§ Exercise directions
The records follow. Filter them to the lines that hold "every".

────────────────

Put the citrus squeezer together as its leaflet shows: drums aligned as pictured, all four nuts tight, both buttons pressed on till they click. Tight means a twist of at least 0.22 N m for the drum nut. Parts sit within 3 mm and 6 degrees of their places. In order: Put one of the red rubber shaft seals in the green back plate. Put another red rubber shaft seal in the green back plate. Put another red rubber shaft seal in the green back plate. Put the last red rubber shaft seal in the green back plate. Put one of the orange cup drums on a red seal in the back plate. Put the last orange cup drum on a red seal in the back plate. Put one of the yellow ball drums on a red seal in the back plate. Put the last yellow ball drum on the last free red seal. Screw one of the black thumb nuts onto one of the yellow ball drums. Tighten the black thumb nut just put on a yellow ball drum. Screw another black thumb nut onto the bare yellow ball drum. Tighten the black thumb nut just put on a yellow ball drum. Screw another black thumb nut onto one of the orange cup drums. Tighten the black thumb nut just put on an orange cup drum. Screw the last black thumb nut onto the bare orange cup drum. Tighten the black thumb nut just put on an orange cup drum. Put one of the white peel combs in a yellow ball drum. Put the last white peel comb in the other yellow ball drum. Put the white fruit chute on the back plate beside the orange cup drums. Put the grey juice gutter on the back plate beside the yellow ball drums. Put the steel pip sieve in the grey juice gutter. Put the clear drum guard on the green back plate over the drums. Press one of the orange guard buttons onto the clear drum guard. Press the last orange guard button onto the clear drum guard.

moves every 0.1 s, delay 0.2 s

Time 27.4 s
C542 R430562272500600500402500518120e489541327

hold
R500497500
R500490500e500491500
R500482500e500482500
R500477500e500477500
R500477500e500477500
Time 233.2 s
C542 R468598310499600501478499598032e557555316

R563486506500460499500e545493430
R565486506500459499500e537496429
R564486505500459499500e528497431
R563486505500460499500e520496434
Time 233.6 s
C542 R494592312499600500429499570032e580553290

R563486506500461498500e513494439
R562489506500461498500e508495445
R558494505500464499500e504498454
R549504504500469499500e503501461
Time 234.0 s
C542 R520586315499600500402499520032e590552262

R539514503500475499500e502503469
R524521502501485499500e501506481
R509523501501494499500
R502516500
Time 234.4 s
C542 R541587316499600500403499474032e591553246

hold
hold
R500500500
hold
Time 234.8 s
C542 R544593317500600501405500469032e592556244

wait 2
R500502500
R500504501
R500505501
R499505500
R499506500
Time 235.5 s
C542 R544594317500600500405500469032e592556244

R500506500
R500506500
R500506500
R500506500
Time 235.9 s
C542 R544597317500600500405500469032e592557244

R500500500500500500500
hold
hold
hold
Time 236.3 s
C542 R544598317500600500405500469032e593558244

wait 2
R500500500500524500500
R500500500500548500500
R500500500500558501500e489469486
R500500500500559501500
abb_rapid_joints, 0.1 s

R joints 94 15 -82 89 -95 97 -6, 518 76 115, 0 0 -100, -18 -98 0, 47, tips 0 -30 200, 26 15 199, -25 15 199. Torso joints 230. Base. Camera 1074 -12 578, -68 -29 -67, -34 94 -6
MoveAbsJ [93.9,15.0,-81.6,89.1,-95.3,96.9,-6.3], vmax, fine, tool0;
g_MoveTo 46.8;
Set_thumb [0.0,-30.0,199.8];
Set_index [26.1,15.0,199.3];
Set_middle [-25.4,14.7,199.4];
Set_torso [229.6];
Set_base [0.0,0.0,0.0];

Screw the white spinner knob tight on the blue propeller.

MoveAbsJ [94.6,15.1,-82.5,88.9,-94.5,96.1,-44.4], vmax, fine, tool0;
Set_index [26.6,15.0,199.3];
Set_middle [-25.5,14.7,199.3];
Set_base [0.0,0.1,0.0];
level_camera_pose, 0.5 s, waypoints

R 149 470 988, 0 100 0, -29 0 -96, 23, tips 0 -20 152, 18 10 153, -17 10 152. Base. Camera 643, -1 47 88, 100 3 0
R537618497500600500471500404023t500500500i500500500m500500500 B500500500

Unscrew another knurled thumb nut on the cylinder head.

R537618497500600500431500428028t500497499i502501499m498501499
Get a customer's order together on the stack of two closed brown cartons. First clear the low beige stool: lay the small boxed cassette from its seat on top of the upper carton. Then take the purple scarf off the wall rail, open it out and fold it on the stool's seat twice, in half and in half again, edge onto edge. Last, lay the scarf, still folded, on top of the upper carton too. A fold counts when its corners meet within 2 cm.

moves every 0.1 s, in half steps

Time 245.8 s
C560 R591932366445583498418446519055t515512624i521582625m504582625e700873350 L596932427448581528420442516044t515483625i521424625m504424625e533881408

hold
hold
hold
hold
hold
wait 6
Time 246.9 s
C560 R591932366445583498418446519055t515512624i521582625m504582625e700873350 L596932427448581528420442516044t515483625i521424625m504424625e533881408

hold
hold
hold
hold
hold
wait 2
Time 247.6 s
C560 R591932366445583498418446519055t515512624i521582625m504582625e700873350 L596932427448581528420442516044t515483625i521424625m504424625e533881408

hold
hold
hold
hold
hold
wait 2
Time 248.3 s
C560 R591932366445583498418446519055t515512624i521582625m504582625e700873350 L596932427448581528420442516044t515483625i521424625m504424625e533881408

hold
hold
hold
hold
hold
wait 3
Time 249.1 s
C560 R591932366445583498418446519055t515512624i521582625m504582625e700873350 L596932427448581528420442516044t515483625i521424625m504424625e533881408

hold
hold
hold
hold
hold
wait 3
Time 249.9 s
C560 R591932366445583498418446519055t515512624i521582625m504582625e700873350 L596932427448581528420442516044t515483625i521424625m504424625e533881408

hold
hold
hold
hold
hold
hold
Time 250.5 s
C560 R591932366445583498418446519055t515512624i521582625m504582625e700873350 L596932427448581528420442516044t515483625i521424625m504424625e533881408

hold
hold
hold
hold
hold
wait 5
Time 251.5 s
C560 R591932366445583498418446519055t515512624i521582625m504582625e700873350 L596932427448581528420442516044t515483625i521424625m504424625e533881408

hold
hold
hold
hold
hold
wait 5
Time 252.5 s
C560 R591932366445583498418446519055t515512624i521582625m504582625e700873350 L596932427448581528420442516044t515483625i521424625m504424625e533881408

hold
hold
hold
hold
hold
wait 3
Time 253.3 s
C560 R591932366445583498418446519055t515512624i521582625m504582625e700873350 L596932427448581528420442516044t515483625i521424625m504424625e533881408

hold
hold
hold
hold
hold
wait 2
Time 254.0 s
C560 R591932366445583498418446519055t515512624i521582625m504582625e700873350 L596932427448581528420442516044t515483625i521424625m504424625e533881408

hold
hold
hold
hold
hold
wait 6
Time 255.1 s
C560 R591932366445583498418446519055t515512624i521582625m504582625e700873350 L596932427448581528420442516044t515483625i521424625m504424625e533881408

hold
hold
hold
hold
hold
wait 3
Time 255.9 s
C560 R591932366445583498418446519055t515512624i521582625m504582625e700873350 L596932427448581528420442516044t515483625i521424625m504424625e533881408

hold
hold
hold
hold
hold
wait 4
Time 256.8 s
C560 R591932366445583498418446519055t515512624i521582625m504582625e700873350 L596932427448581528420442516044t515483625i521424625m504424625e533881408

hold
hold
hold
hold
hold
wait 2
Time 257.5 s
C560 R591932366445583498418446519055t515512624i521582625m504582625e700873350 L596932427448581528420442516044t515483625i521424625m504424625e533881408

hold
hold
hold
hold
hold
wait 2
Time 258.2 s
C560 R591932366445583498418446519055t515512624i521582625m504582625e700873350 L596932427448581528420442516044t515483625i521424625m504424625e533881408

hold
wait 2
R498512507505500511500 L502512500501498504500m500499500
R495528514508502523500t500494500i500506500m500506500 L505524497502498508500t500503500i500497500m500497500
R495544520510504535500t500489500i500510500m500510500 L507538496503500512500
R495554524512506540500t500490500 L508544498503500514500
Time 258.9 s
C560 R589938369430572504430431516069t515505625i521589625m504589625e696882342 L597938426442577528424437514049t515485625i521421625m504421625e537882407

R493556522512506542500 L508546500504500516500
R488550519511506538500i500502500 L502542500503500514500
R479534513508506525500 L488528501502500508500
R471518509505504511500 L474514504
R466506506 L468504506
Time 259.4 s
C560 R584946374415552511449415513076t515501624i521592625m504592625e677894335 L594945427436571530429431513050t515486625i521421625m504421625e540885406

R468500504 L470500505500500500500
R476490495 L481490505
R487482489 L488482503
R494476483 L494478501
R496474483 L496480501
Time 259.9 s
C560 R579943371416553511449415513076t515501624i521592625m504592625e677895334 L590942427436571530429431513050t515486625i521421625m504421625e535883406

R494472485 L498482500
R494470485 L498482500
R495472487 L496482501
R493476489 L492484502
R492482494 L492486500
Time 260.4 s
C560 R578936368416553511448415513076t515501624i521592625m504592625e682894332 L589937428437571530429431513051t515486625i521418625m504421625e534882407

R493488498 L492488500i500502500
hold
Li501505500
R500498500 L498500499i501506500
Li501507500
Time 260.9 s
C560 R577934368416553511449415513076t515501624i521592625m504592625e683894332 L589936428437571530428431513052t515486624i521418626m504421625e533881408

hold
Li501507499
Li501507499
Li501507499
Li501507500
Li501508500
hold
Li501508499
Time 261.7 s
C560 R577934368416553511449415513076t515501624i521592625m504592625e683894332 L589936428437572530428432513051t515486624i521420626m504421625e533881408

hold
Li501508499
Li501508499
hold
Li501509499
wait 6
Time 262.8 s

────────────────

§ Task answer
moves every 0.1 s, delay 0.2 s
moves every 0.1 s, in half steps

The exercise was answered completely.